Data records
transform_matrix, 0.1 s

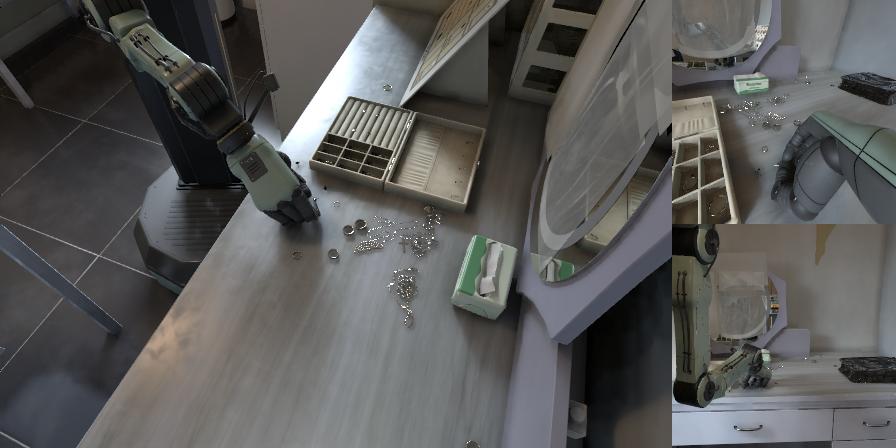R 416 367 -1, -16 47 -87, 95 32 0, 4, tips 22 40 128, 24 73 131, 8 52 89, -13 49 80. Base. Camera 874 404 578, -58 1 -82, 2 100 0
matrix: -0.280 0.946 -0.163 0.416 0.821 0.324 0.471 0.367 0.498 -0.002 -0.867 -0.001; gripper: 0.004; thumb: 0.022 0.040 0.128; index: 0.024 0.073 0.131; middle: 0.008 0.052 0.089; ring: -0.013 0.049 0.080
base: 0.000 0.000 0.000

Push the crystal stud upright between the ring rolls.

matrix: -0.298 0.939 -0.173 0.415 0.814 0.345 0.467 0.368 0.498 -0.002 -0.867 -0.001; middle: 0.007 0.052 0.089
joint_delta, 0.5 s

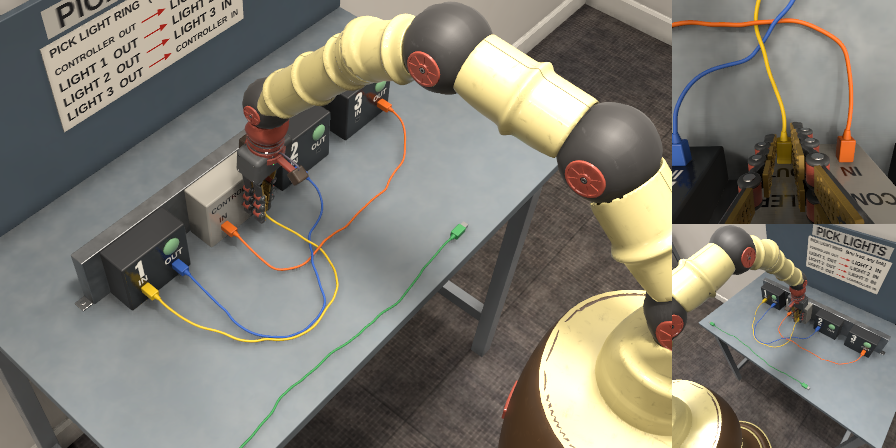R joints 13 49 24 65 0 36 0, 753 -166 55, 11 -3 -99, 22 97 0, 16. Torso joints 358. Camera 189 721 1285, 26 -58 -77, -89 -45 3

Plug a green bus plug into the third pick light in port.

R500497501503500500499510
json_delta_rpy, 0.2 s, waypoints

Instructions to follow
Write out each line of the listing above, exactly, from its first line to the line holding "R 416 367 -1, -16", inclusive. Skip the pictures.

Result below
transform_matrix, 0.1 s

R 416 367 -1, -16 47 -87, 95 32 0, 4, tips 22 40 128, 24 73 131, 8 52 89, -13 49 80. Base. Camera 874 404 578, -58 1 -82, 2 100 0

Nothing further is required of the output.